AI-Twins in der Marktforschung

In einer Welt, die zunehmend von Daten und Technologie geprägt ist, erweitert generative KI (AI) die Instrumente der Marktforschung grundlegend. Ähnlich zu digitalen Zwillingen physischer Objekte simulieren KI-basierte Zwillinge heute Kund:innenpräferenzen und -verhalten in realitätsnahen Szenarien. Angetrieben von grossen Sprachmodellen (Large Language Models, LLMs) entstehen AI-Twins, die sich darauf auswirken, wie Unternehmen Konsument:innenbedürfnisse verstehen und analysieren. Diese Zwillinge liefern nicht nur tiefere Einblicke in simulierte Eins-zu-eins-Interviews, sondern auch Ergebnisse innerhalb von Minuten, selbst bei grossangelegten Umfragen oder A/B-Tests.

Wer AI-Twins gezielt einsetzt, reagiert schneller auf Marktveränderungen, passt Strategien flexibel an und sichert sich so einen nachhaltigen Wettbewerbsvorteil.

Herausforderung: Datenflut trifft schnellen Wandel

Unternehmen sehen sich heute mit einer enormen und stetig wachsenden Menge an Daten konfrontiert. Diese reichen von Kund:inneninteraktionen und Transaktionen bis hin zu vielfältigen digitalen Touchpoints, Marktstudien und Social-Media-Analysen. Gleichzeitig wächst der Druck auf schnelle Entscheidungen und agile Anpassungen in der Produktentwicklung, beim Marketing oder in der strategischen Planung.

Traditionelle Marktforschungsmethoden erreichen hier ihre Grenzen: Sie sind oft langsam sowie kostenintensiv und erlauben meist nur begrenzte Hypothesentests. Umfragen, Interviews und klassische Feldstudien liefern zwar wertvolle Einsichten, sind aber häufig zeitaufwendig und dadurch wenig agil. Hinzu kommt, dass reale Experimente – etwa zur Produktvalidierung, Werbemitteloptimierung oder Preisgestaltung – teuer sind und nicht immer wiederholt oder in grösserer Zahl durchgeführt werden können.

Genau hier setzen AI-Twins an. Sie ermöglichen Unternehmen, Kund:innenpräferenzen und -verhalten zu simulieren, sodass Hypothesen schnell, kosteneffizient und in hoher Frequenz getestet werden können. Anstatt aufwendig reale Studien oder Feldversuche zu organisieren, bieten AI-Twins die Möglichkeit, potenzielle Marktreaktionen, Produktfeatures oder Werbebotschaften unmittelbar und in grosser Breite digital zu prüfen.

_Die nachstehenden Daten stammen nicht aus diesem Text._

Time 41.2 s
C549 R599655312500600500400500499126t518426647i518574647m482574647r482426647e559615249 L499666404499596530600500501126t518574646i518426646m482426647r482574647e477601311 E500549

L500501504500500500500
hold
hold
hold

Was steckt hinter einem AI-Twin?

Ein AI-Twin ist eine digitale, KI-basierte Replik einzelner Konsument:innen oder ganzer Zielgruppen. Er beruht auf synthetischen Daten, die reale Einstellungen, Präferenzen und Verhaltensweisen nachbilden. Dabei werden sogenannte synthetische Antworten («Synth-Responses») generiert, die reale Interaktionen und Wahrnehmungen von Kund:innen simulieren.

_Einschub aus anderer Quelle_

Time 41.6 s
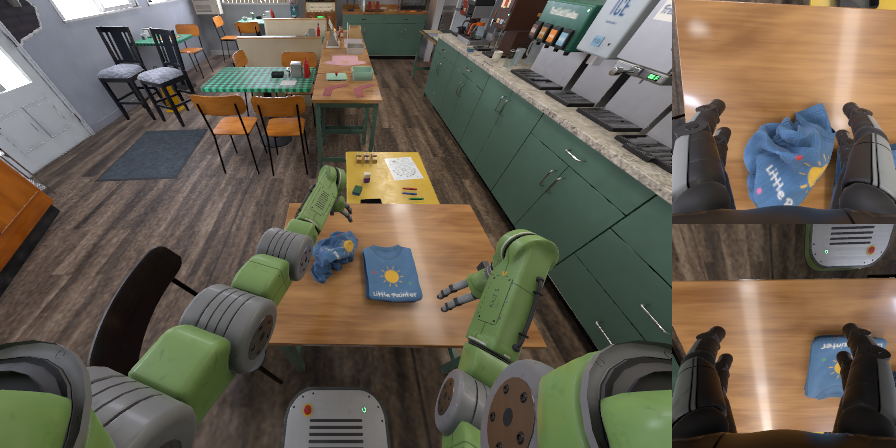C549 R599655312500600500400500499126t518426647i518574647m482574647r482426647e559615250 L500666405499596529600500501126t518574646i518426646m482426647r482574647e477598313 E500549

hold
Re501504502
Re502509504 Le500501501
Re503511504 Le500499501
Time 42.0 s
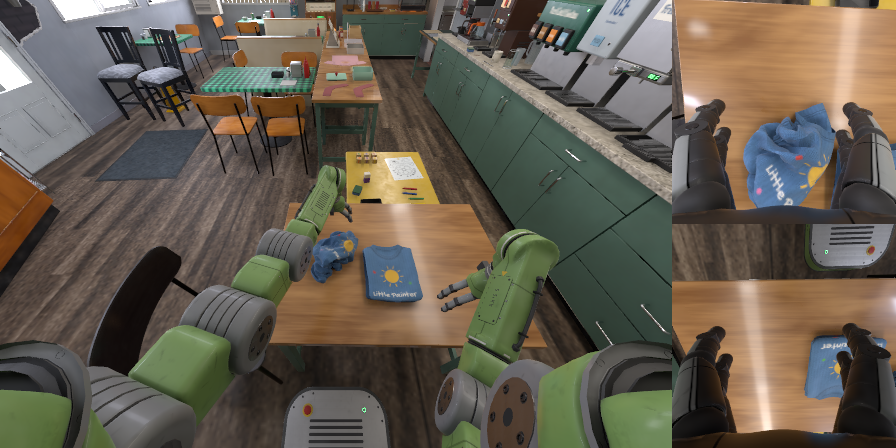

Konkret gehen AI-Twins über Predictive Analytics hinaus: Sie sagen nicht nur Ergebnisse voraus, sondern stellen individuelle Verhaltensweisen realitätsnah nach. Diese Zwillinge entstehen aus umfangreichen Datensätzen, die entweder direkt aus bestehenden Kund:inneninformationen oder aus idealtypischen Zielgruppenprofilen gewonnen werden. Dadurch können Unternehmen Szenarien durchspielen, die sonst aufwendig oder sogar unmöglich zu testen wären.

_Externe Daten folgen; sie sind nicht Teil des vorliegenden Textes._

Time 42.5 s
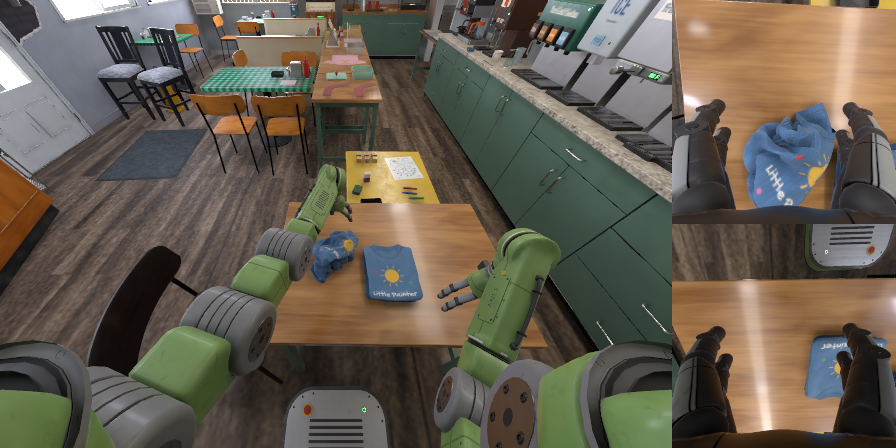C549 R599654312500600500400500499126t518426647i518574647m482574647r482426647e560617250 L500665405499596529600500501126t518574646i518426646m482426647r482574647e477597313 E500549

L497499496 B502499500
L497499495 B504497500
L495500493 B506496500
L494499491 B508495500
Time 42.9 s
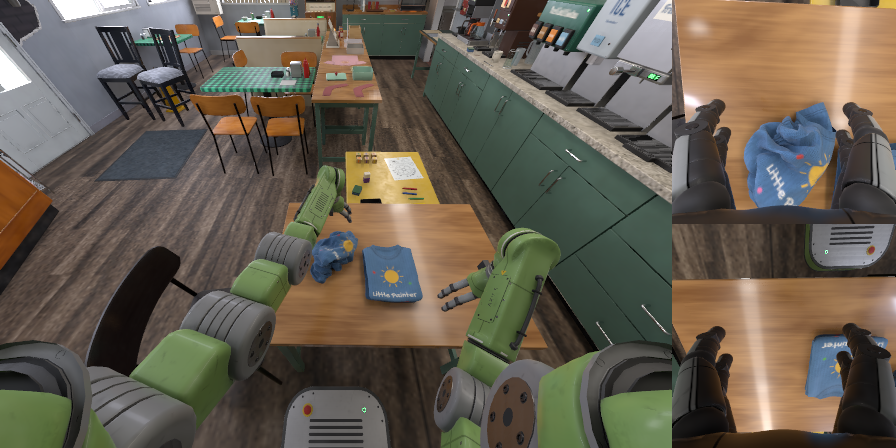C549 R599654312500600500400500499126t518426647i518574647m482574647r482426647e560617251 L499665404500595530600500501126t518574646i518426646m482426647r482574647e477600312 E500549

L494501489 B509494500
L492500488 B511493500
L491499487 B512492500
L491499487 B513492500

Wie realitätsnah und valide die Ergebnisse dieser digitalen Zwillinge tatsächlich sind, hängt dabei entscheidend von der gewählten Methode und dem Setup ab. Aktuell bieten Anbieter am Markt unterschiedliche Ansätze, deren Aussagekraft erheblich variiert. Im Folgenden unterscheiden wir vier wesentliche Methoden, sortiert nach steigender Realitätsnähe und Aussagekraft (siehe Abbildung 1):

Hybride Methode – Integration von Retrieval-Augmented Generation (RAG) (Höchste Validität)
Die anspruchsvollste und zugleich realitätsnächste Methode kombiniert Fine-Tuning mit einem dynamischen Abrufsystem (RAG). Dieses System integriert in Echtzeit relevante Studien, aktuelle Marktforschungsergebnisse und zusätzliche Kontextinformationen. AI-Twins können somit hochaktuell, flexibel und äusserst realitätsgetreu individuelle Reaktionen und Marktverhalten simulieren. Diese Methode liefert die grösste Validität und Aussagekraft.

Zero-Shot Prompting (Basis-Level)
Die einfachste Methode: Hier wird lediglich eine Persona (z. B. demografische Merkmale) in einem Prompt beschrieben. Die KI generiert Antworten basierend auf allgemeinen Trainingsdaten. Die Ergebnisse wirken intuitiv plausibel, aber oft generisch. Sie eignen sich vor allem für grobe Ideation oder erste schnelle Tests, nicht jedoch für präzise Prognosen.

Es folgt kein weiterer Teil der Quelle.